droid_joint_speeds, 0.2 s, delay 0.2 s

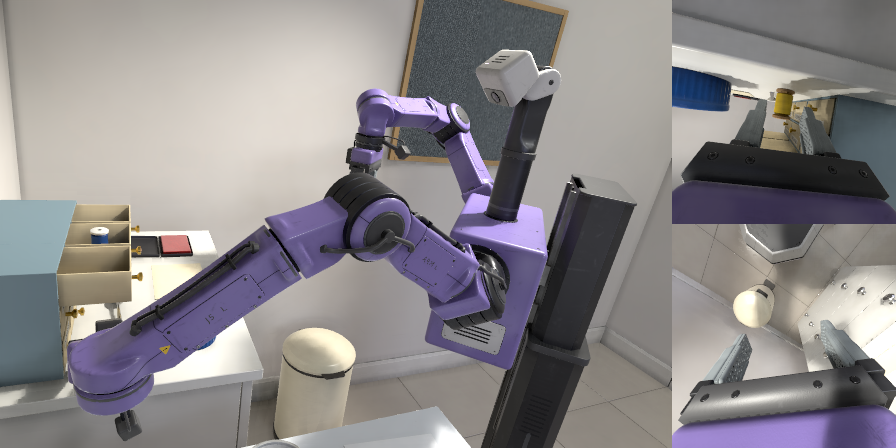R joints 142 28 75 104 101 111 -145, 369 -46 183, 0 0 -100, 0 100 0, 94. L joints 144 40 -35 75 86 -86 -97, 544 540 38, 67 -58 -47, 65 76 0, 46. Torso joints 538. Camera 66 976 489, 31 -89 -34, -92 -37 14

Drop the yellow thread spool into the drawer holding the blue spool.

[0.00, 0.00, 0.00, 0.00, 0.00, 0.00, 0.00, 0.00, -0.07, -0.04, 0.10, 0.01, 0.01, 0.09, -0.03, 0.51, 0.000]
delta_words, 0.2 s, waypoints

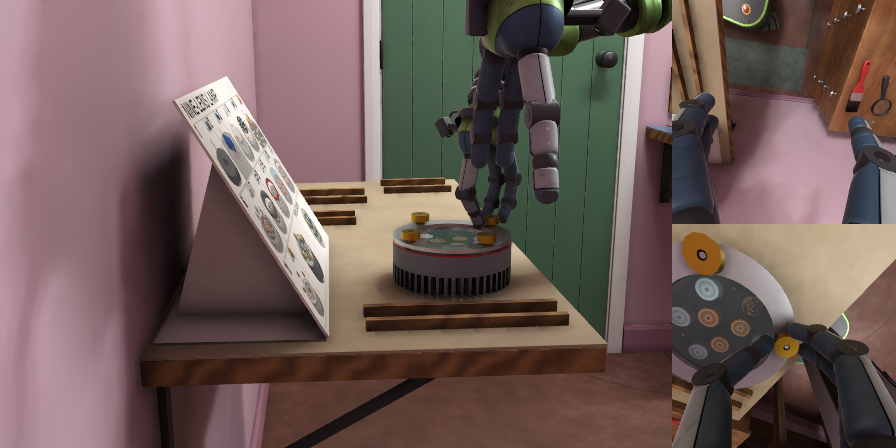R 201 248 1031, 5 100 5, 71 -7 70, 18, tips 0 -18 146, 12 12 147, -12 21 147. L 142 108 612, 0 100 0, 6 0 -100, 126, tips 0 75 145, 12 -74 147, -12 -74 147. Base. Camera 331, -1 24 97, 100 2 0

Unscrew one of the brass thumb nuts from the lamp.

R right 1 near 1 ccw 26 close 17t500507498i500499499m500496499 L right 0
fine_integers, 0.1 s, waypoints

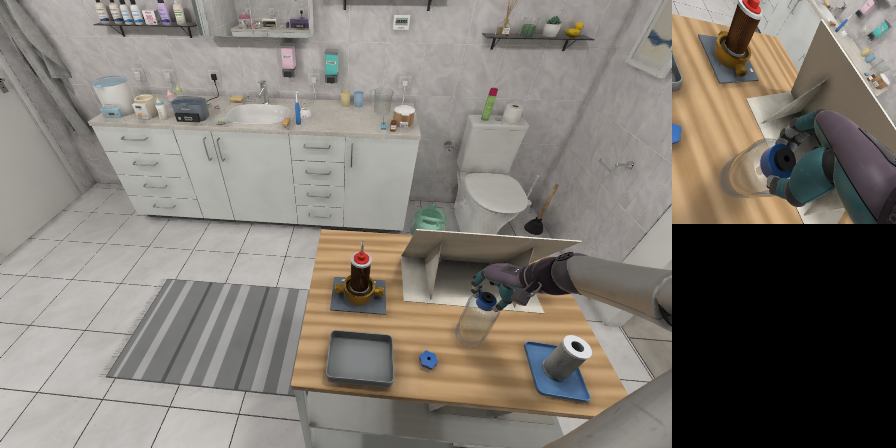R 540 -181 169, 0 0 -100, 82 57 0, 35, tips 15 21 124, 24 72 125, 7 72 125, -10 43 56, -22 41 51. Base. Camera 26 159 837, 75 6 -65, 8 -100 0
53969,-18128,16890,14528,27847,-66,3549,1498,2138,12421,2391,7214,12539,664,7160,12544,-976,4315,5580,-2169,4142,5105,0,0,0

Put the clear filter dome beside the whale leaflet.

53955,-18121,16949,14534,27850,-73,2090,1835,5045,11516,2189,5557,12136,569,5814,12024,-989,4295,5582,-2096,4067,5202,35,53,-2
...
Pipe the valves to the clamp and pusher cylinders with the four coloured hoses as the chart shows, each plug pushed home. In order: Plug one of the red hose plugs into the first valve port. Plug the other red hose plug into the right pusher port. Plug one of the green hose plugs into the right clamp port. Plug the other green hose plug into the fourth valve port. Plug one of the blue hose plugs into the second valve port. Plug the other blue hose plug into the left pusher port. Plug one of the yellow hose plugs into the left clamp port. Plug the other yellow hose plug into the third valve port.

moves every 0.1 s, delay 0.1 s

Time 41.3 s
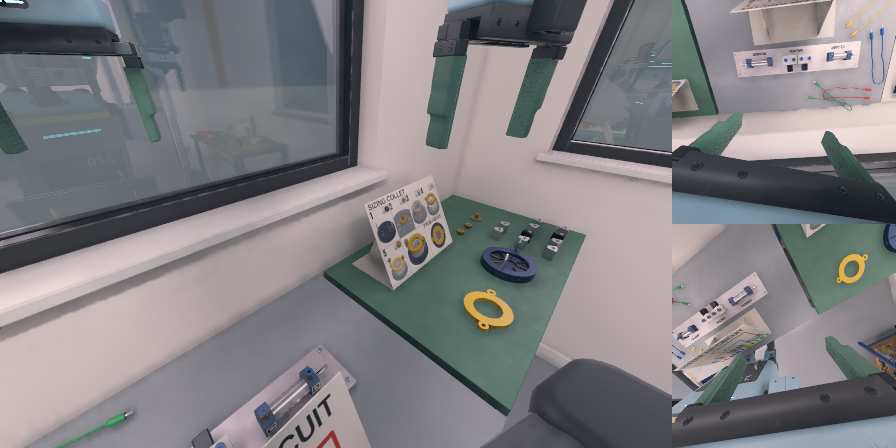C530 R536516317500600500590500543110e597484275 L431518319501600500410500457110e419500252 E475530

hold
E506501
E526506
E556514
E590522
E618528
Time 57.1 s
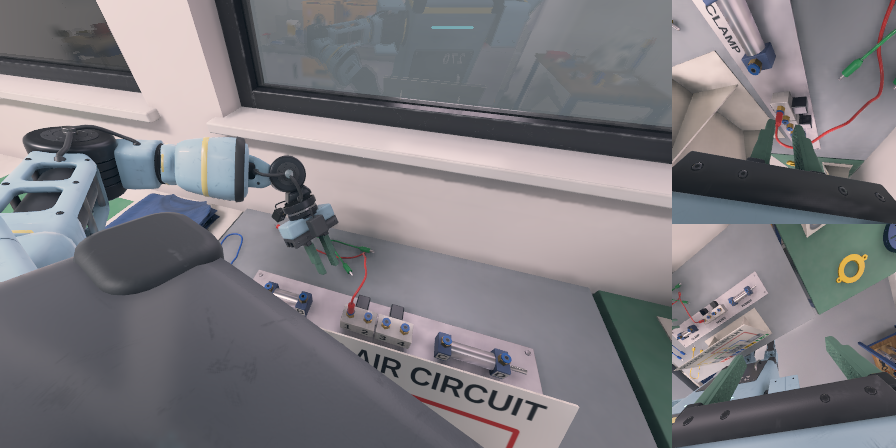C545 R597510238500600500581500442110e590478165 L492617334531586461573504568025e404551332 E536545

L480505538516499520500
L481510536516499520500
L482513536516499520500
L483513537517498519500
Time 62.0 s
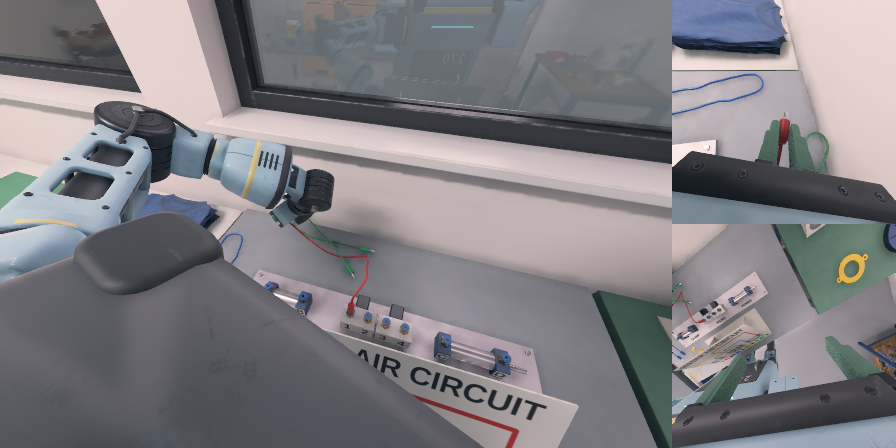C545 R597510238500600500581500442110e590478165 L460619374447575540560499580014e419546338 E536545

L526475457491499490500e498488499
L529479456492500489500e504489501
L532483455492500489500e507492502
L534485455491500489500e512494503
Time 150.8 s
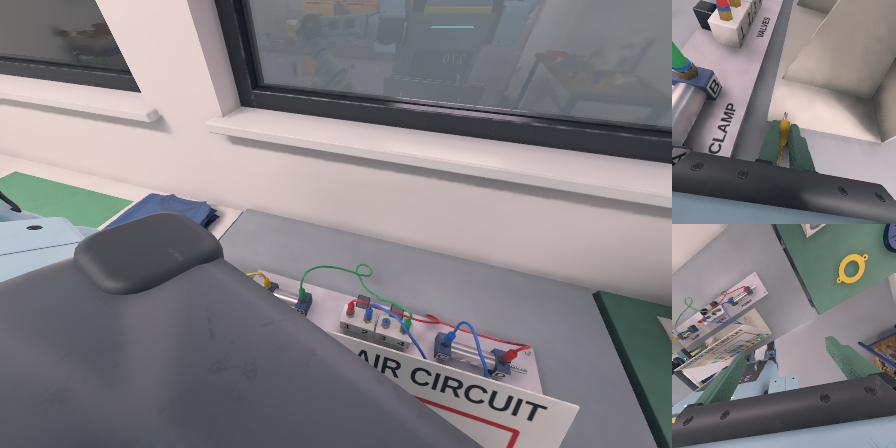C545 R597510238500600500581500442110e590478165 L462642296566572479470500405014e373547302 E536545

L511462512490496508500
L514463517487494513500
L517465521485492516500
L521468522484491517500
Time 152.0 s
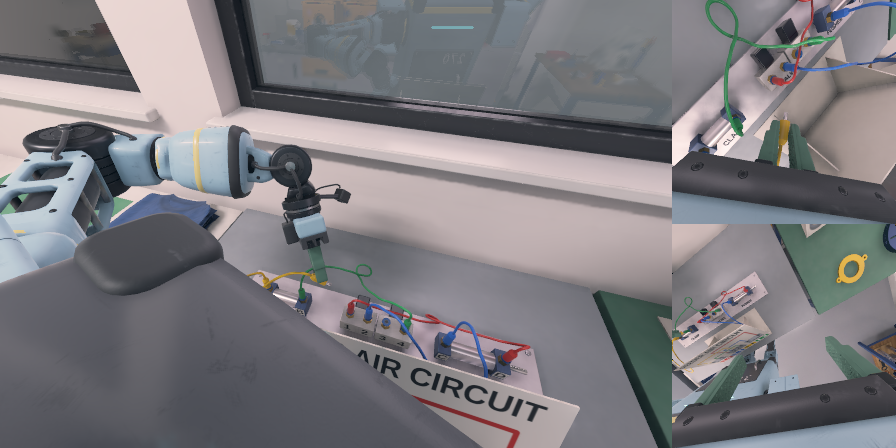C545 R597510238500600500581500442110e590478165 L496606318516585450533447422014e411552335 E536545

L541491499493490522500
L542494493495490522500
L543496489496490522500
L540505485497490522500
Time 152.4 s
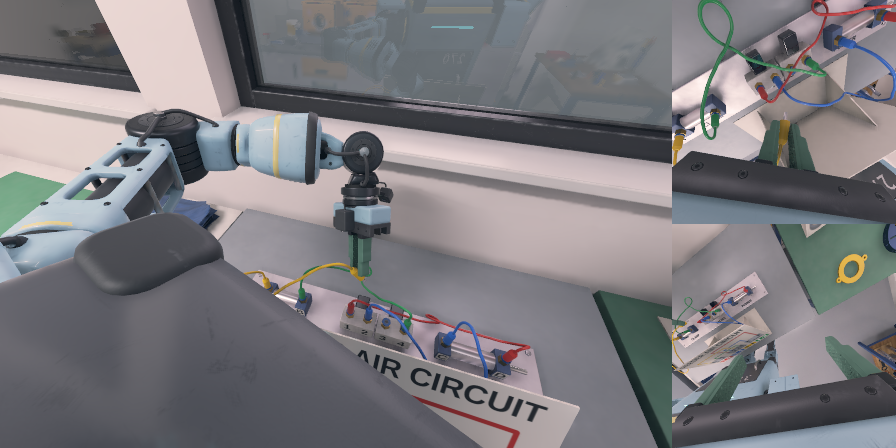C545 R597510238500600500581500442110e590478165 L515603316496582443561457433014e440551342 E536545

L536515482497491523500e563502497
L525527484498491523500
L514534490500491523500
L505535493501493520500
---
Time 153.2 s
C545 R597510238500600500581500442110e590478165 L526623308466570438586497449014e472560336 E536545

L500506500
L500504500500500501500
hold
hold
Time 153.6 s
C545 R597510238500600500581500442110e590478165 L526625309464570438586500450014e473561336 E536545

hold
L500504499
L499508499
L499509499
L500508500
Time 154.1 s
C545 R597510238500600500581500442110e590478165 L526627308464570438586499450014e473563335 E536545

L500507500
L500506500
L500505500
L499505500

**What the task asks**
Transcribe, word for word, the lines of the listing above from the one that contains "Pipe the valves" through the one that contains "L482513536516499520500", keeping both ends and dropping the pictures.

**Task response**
Pipe the valves to the clamp and pusher cylinders with the four coloured hoses as the chart shows, each plug pushed home. In order: Plug one of the red hose plugs into the first valve port. Plug the other red hose plug into the right pusher port. Plug one of the green hose plugs into the right clamp port. Plug the other green hose plug into the fourth valve port. Plug one of the blue hose plugs into the second valve port. Plug the other blue hose plug into the left pusher port. Plug one of the yellow hose plugs into the left clamp port. Plug the other yellow hose plug into the third valve port.

moves every 0.1 s, delay 0.1 s

Time 41.3 s
C530 R536516317500600500590500543110e597484275 L431518319501600500410500457110e419500252 E475530

hold
E506501
E526506
E556514
E590522
E618528
Time 57.1 s
C545 R597510238500600500581500442110e590478165 L492617334531586461573504568025e404551332 E536545

L480505538516499520500
L481510536516499520500
L482513536516499520500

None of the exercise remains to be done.